Volume > Issue > Worshiping the Idol of 'Woman's Experience'

Worshiping the Idol of ‘Woman’s Experience’

AN EASY, SMOOTH DESCENT INTO APOSTASY

By Anne Barbeau Gardiner | October 2009
Anne Barbeau Gardiner, a Contributing Editor of the NOR, is Professor Emerita of English at John Jay College of the City University of New York. She has published on Dryden, Milton, and Swift, as well as on Catholics of the 17th century.

This month marks the 25th anniversary of the notorious full-page advertisement in the October 7, 1984, New York Times, in which nearly a hundred Catholics, including some two dozen nuns, tried to boost the presidential campaign of Democrats Walter Mondale and Geraldine Ferraro by claiming that there is a “diversity” of lawful opinion about abortion inside the Catholic Church. When the Vatican objected, many of these nuns played a cat-and-mouse game with Rome for nearly two years. In A Just and True Love, a collection of essays published earlier this year by the University of Notre Dame, Sr. Anne Patrick, S.N.J.M., states that twenty-two of the sisters held out until they were able to “clarify” their views “in a way that both their consciences and Rome could accept.” She adds that they managed to “retain community membership without backing down from their claim that signing the statement had been appropriate in view of the situation in the United States at the time.”

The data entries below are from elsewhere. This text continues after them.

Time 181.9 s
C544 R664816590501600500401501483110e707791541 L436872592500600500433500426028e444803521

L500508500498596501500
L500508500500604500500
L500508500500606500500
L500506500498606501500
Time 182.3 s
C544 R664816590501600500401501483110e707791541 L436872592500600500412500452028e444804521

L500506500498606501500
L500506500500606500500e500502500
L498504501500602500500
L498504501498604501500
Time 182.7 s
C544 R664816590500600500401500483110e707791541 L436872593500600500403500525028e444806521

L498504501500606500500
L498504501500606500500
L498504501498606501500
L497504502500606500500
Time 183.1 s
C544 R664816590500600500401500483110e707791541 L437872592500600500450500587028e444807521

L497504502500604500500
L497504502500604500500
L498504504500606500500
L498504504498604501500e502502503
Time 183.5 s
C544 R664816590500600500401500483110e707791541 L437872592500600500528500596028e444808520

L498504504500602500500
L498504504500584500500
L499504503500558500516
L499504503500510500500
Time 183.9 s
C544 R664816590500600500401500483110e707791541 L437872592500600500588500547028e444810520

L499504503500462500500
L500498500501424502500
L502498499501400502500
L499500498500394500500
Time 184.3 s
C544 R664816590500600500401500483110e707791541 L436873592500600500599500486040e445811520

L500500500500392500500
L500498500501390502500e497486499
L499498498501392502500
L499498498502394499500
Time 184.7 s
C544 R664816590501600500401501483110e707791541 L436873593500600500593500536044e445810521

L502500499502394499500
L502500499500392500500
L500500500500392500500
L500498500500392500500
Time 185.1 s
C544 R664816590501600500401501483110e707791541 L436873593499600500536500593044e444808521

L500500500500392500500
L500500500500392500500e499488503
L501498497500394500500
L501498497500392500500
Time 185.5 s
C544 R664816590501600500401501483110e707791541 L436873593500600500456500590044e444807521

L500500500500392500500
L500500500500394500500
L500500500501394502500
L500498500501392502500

But two nuns, Barbara Ferraro and Patricia Hussey, grew more radical as time went on and ended up resigning from the Sisters of Notre Dame de Namur to help found new pro-abortion groups. They even wrote a book about their descent into the Culture of Death entitled No Turning Back: Two Nuns’ Battle with the Vatican over Women’s Right to Choose (1990). Their work reveals the grave danger that “Catholic feminism” poses today.